Modelling arbitrary non-linear expression (returned by a function) in JuMP

Hi, I’m new to Julia and JuMP so please forgive me if this is a trivial problem.

I have a constraint function of the form:

function g(x)
  [ 
      exp(x[1]) + exp(x[2]),
      x[1]^4 + x[2]^4
  ]
end

I’m trying to model g(x) .>= 0 using JuMP with no luck. Which is to say that this does not work:

@variable(m, x[1:2])
for i = 1:2
  @NLconstraint(m, g(x)[i] >= 0)
end

Whereas this does:

@NLconstraint(m, x[1]^3 + x[2]^3 >= 0)
@NLconstraint(m, exp(x[1]) >= 0)

Is there a way I could do this? I understand that JuMP has some restrictions that may present a challenge but I’m open to any reasonable implementations!

Unfortunately, you cannot do this very easily.
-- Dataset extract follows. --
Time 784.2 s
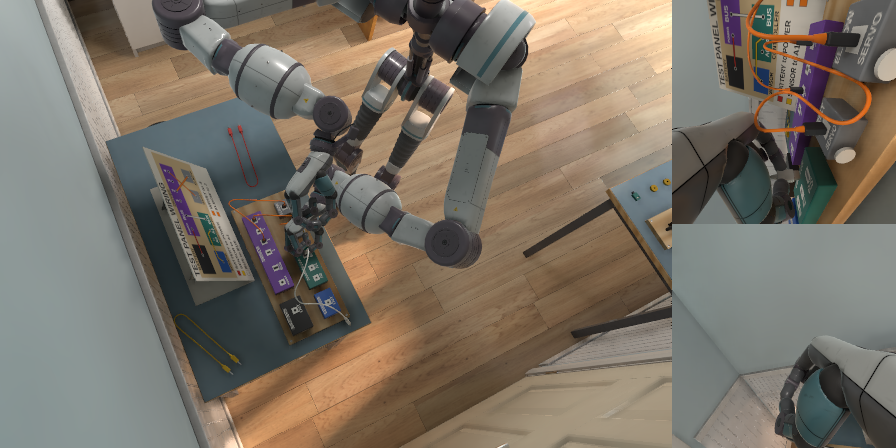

You can register a function which returns a scalar: Nonlinear Modeling · JuMP

There is also a hack for user-defined functions which return a vector:

Longer-term, we’re in the middle of a rewrite to JuMP’s nonlinear interface, https://github.com/jump-dev/JuMP.jl/pull/3106, which will make this work with no hacks or registered functions.

(p.s. I was having a conversation with @ccoffrin a few hours ago that this is the most common question I get about JuMP. It comes up a few times every week… So hopefully we’ll have a better answer once that PR is merged.)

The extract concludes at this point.